If that is true, I am very, very sorry that you have been harmed or hurt in some profound way as a result of misguided policies, lack of sound judgment and human betrayals of the Gospel on the part of enough leaders and over a long enough period of time that some of these became institutionalized. Even if the situations have been acknowledged and steps have been taken to remedy them, that won't go far enough to heal the bitterness that remains in the hearts of those who suffered. Not even destroying the whole Catholic Church will be enough for that kind of healing.
I have no way of knowing what is in your heart, and I don't want to provoke more anger or frustration, but I do hope (and, yes, I do pray) that you will find healing and inner peace.

. said...

To your two replies I am not sure what to say.I am at odds how to explain the pain I feel.

A close relative was badly abused by a respected catholic & when the abuser was jailed the whole village turned on us.5 yrs later and people still snub us and walk away from us.The other victims who are catholic say that they do not get this. The local priest pretended the issue never happened.And then at the same time, the RCC scandals broke.

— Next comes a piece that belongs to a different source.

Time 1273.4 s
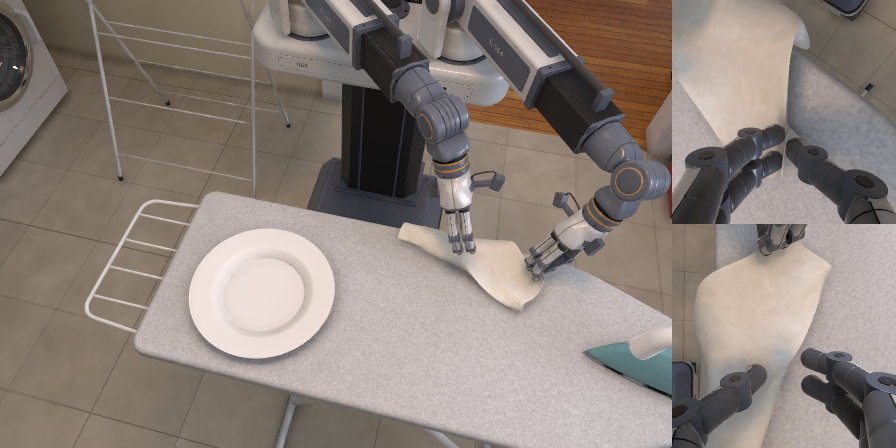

Its not a comfortable place to be a Christian sandwiched between the protestants and catholics with a history such as Ireland's, which is why your comment on reformed catholics in Ireland irked me.

I'm not interested in destroying the RCC or in converting catholics, but I am happy that the church run state is gone.Even my catholic friends wanted that.Who wants to come from a country that locked rape victims in laundries for life, while letting the rapists free?

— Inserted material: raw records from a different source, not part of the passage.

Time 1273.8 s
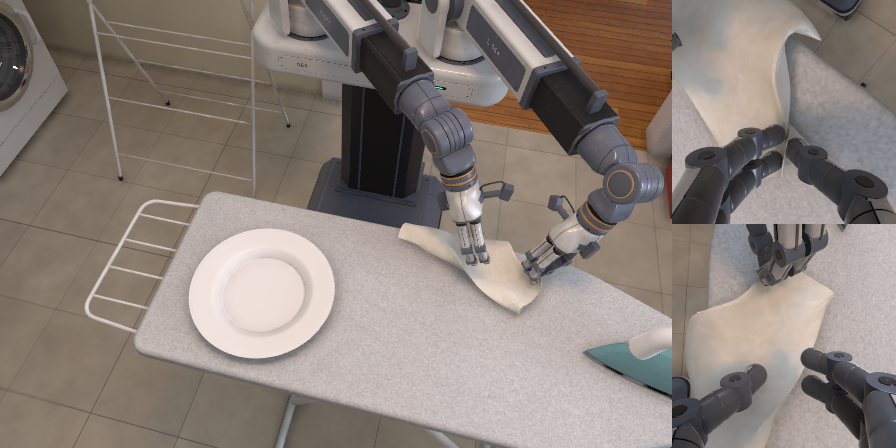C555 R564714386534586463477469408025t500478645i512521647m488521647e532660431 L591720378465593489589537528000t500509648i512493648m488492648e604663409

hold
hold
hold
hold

I thank you heartily for your understanding, but you need not apologize.It wasn't you who caused the harm.I am searching for peace and I found it.Of course scars don't heal overnight.It was actually through a search on veils (1 Cor 11) that I had found your blog.You had a post about nuns and their veils that I came across, I enjoyed it and so read further until I was horrified to see your rebuffal of the reformed catholic priest.I got a lot of that kind of treatment and it stung.Maybe now you can see why I was so sharp with you?

Anonymous said...

dearest sister,

not even sure how I ended up here , but your comments made me visit the "reformed catholic church" website. How odd that no one has yet mentioned that they formed to invite everyone in that you all won't! Homosexuals, for instance. (And, they accept them as they are; none of that "love the sinner, hate the sin" nonsense). How refreshing. Peronally I am a lapsed Catholic (I trace my roots on that one to the Monsignor who told me I was a "heretic" in CCD when I was 11. I believe my sin was thinking for myself; lucky for me they stopped all that burning a few years prior) and I find the Reformed CC a natural progression. And my thought is: there is only one God, and so many ways to worhship. My dad, for instance, is a Benedictine monk (don't think too far into that one; it was all very legal), whereas I couldn't get out fast enough. (Women are "sex objects" so much as objects, period. Hard to forget whichever pope it was that "reminded" us that women can't be priests because they aren't created "in the image of Christ"; ie, they don't have penises. Silliest thing I have ever heard.) Anway, I clearly found very little to keep me tethered to such a narrow view of the world, and have found my own very real and meaningful ways to give thanks and praise. I recommend, in the spirit of Christ, that you open your heart and your world views. Your judgments seem to be in direct contradiction to anything about Christ I ever learned.